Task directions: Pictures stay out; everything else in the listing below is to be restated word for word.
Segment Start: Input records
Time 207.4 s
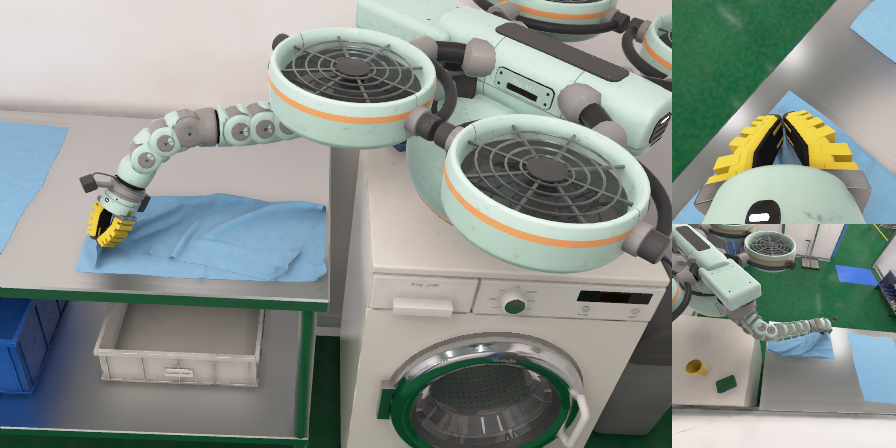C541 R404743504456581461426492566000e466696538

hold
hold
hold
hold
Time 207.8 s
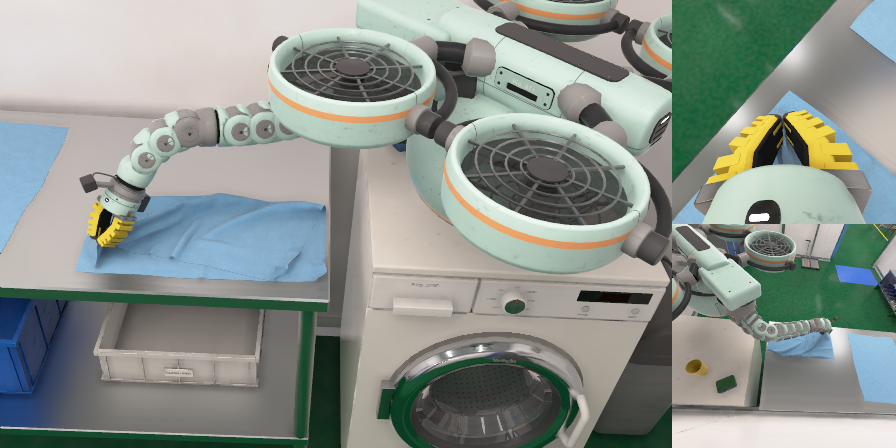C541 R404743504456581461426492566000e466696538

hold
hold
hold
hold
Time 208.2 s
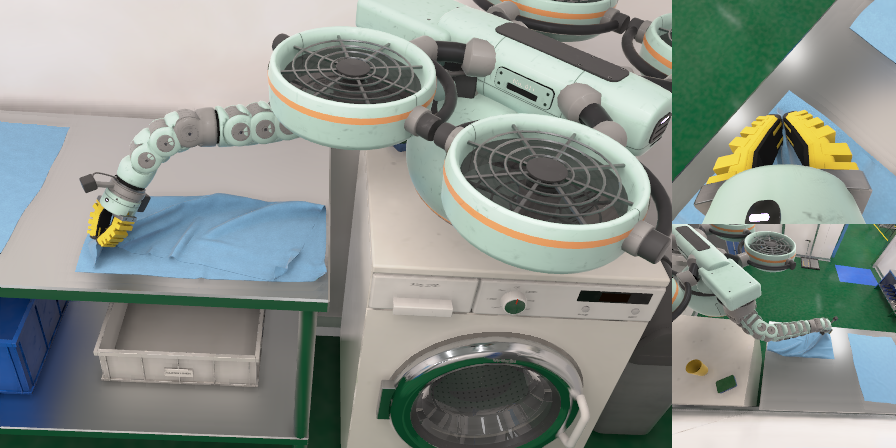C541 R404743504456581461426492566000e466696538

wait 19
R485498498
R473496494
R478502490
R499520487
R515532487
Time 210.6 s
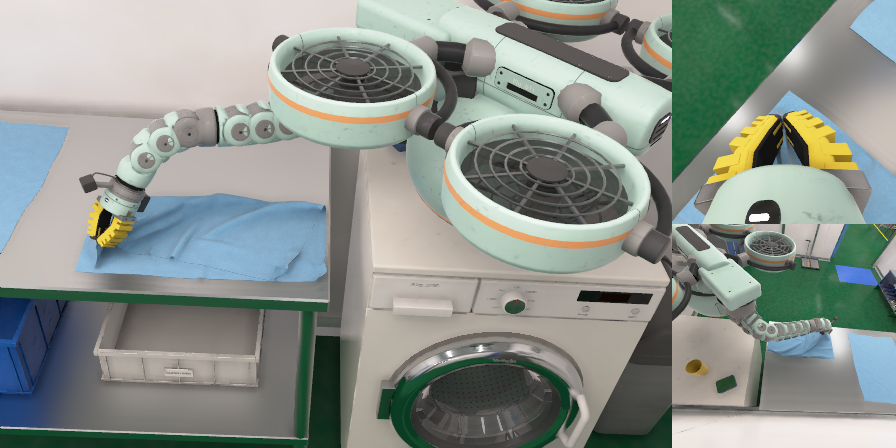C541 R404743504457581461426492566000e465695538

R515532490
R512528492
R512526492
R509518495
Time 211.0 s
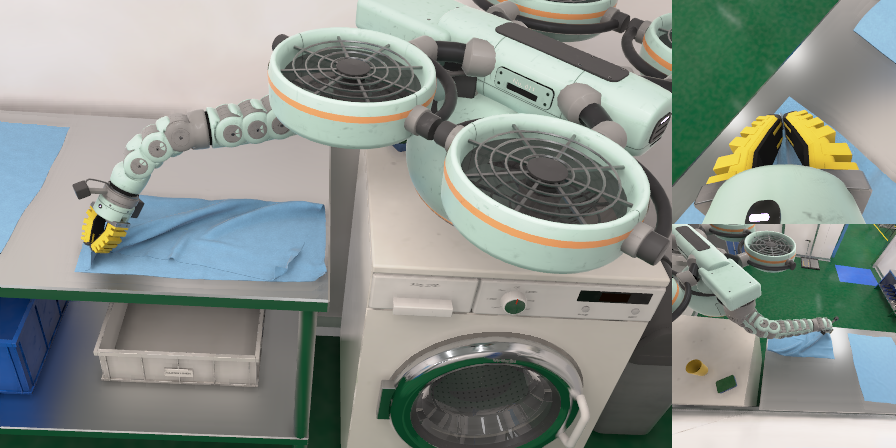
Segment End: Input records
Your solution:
Time 207.4 s
C541 R404743504456581461426492566000e466696538

hold
hold
hold
hold
Time 207.8 s
C541 R404743504456581461426492566000e466696538

hold
hold
hold
hold
Time 208.2 s
C541 R404743504456581461426492566000e466696538

wait 19
R485498498
R473496494
R478502490
R499520487
R515532487
Time 210.6 s
C541 R404743504457581461426492566000e465695538

R515532490
R512528492
R512526492
R509518495
Time 211.0 s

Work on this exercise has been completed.